Der Kaufzwang, der manchmal auch mit Konsumsucht gleichgesetzt wird, ist in derlei Hinsicht mit der Spielsucht vergleichbar, dass er eine nichtstoffliche Sucht darstellt. Süchtig sind die Betroffenen vor allem nach einem Gefühl, dass durch eine psychische Befriedigung und häufig eine erhöhte Ausschüttung des Glückshormons Serotonin entsteht.

 Sobald nach dem Kauf Schuldgefühle entstehen und der Betroffene sich plötzlich bewusst wird, unkontrolliert gehandelt zu haben, sind diese ersten Anzeichen des Kaufzwangs als wichtige Hinweise auf eine eventuelle krankhafte Sucht zu deuten. fotolia.de ©Tinatin

Wie der Name bereits verrät, sind die Betroffenen süchtig danach, Dinge zu kaufen. Die Sucht ist auch hier ganz unterschiedlich ausgeprägt: Die einen sind süchtig nach dem Kauf ganz bestimmter Dinge, wie beispielsweise Handtaschen, die anderen befriedigen sich alleine damit, irgendetwas zu kaufen, sei es ein Buch, ein teures Kleidungsstück oder ein neuer Teppich für die Wohnung. Auch diese Sucht gleicht einem Zwang, dem inneren Zwang, kaufen zu müssen, komme, was wolle. Dabei verlieren die Betroffenen in den meisten Fällen die Kontrolle über sich und kaufen meist so hochfrequentiert und in derlei Mengen, dass finanzielle Probleme als dauerhafte Folgeerscheinung keine Seltenheit sind.

Wird dem Drang nicht nachgegangen, kann es beim Kaufzwang durchaus zu körperlichen Symptomen, wie Schweißausbrüchen und Zittern, sowie innerer Unruhe und im Extremfall sogar zu langfristigen Depressionen kommen. Die Schuldgefühle der Betroffenen, sich selbst nicht im Griff zu haben und die scheinbare Unmöglichkeit zur Änderung des Verhaltens, verstärken die Problematik.

Während in Deutschland wohl noch nicht ganz so viele Menschen unter dem Kaufzwang leiden, sind es in den USA ganze 6 Prozent der Frauen und 5,5 Prozent der Männer, die dauerhaft Symptome einer zwanghaften Kaufstörung zeigen. Senior Autor Lorrin Koran, MD, Emeritus für Psychiatrie und Verhaltensforschungen an der Stanford University School of Medicine sagt, dass viele Erwachsene sich ihrer Schuldenmisere einfach ergeben. "Die Ausweitung, zu der zwanghafter Kauf eine Rolle bei diesen Menschen spielt, verdient eine Untersuchung."

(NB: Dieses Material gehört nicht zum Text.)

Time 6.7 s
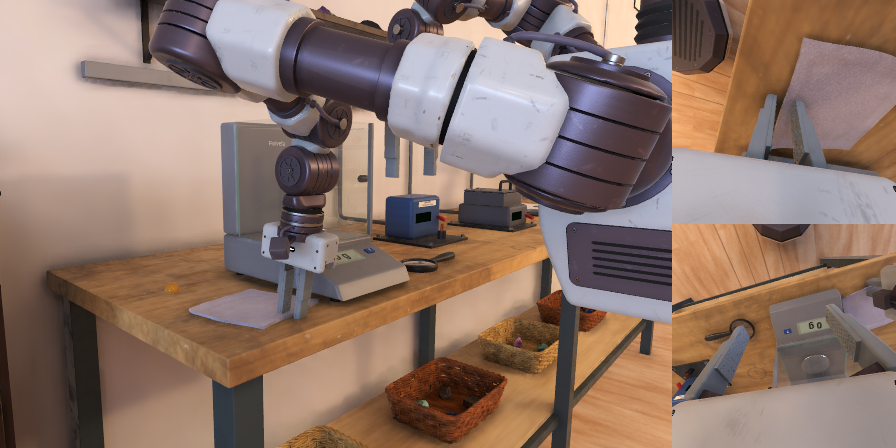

Auch wenn der Kaufzwang also noch weiter erforscht werden muss, um mögliche Ursachen und vernünftige Therapieformen entwickeln zu können, gibt es schon einige psychotherapeutische Ansätze, die Betroffenen weiterhelfen können. Oft liegen die Ursachen in frustrierenden Arbeitsbedingungen, schwierigen Beziehungen oder Konflikte mit der Familie, bei denen professionelle Hilfe häufig erfolgreicher ist, als der Versuch einer Eigentherapie.